The most recent case called to the court's attention on the question of right to intervene is United States v. Benford, 406 F.2d 1192 (4th Cir. 1969), where the court, in discussing Reisman and United States v. Powell, 379 U.S. 48, 85 S.Ct. 248, 13 L.Ed.2d 112 (1964) stated:
" The opinions did not expressly, and, as we read them, did not impliedly, limit the taxpayer's right to intervene in enforcement proceedings to situations where a legally protected interest in the records could be shown. Had the Court intended simply to hold that the particular interests of the taxpayers involved in those cases were sufficient bases for intervention, the opinions would doubtless have made that evident. We interpret them as adopting the judicial policy with respect to I.R.S. inquisitorial summonses that the person whose tax liability is the subject of the investigation can intervene and challenge enforcement if he sees fit." 406 F.2d at 1194
As constituting some analogy to the principal of Reisman, see 26 U.S.C. § 7421(a) prohibiting injunctive relief against "assessment or collection of any tax" and 28 U.S.C. § 2201 excepting from the declaratory judgment statute any controversy "with respect to federal taxes." See St. Louis Park Medical Center v. Lethert, 286 F.Supp. 271 (D. Minn.1968). Cases cited by Slocum and CUC are inapposite here.

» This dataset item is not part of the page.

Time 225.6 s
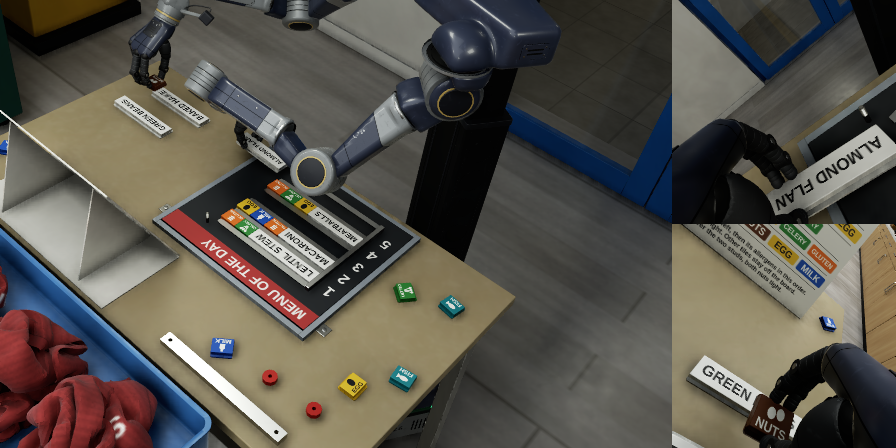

The court need not now pass on the contentions raised at the hearing by Slocum and CUC. Since, however, a diversity of opinion between counsel developed at the hearing as to what if any burden is on the government should it conclude further to proceed, if the summons be not obeyed, attention is called to the language of United States v. Powell, 379 U.S. 48, 85 S.Ct. 248 (1964), wherein the court stated:
"Reading the statutes as we do, the Commissioner need not meet any standard of probable cause to obtain enforcement of his summons, either before or after the three-year statute of limitations on ordinary tax liabilities has expired. He must show that the investigation will be conducted pursuant to a legitimate purpose, that the inquiry may be relevant to the purpose, that the information sought is not already within the Commissioner's possession, and that the administrative steps required by the Code have been followed — " 379 U.S. at 57-58, 85 S.Ct. at 255
At the hearing the court was asked by the government to establish a new return date for the summons and was asked by Slocum and CUC, should the motion be denied to grant a stay for the purpose of taking an appeal.
A separate order has been entered denying the motion to quash and covering other matters, including an order requiring retention of the records and papers by Arthur Young & Company pending final determination of this matter.